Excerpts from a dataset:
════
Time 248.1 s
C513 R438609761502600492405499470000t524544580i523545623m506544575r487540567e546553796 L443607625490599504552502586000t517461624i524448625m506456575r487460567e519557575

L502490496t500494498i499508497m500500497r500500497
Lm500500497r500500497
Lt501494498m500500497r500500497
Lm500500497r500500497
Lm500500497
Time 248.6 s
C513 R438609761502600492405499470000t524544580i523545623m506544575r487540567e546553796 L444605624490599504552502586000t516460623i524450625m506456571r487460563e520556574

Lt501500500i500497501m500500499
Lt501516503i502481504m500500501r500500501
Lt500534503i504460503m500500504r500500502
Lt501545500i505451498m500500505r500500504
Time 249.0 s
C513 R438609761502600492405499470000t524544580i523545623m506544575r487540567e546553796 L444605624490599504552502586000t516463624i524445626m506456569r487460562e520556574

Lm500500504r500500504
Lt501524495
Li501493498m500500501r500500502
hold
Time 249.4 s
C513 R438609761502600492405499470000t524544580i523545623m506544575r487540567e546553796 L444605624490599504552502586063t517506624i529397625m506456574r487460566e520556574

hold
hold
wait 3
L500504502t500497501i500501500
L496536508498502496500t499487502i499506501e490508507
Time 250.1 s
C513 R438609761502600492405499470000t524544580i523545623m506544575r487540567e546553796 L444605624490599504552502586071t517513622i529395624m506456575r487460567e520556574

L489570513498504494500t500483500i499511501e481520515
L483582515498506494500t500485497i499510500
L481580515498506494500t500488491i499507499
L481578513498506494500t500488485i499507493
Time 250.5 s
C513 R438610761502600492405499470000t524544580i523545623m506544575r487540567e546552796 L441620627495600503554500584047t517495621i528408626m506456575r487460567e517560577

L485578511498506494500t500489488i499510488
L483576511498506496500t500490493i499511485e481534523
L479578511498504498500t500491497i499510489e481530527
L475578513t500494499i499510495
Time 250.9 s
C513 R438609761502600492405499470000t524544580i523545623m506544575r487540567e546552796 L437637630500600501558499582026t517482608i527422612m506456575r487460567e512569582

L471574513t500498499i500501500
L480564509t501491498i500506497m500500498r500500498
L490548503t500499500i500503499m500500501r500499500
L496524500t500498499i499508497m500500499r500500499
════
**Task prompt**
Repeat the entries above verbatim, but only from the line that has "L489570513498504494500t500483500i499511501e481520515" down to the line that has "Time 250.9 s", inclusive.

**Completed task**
L489570513498504494500t500483500i499511501e481520515
L483582515498506494500t500485497i499510500
L481580515498506494500t500488491i499507499
L481578513498506494500t500488485i499507493
Time 250.5 s
C513 R438610761502600492405499470000t524544580i523545623m506544575r487540567e546552796 L441620627495600503554500584047t517495621i528408626m506456575r487460567e517560577

L485578511498506494500t500489488i499510488
L483576511498506496500t500490493i499511485e481534523
L479578511498504498500t500491497i499510489e481530527
L475578513t500494499i499510495
Time 250.9 s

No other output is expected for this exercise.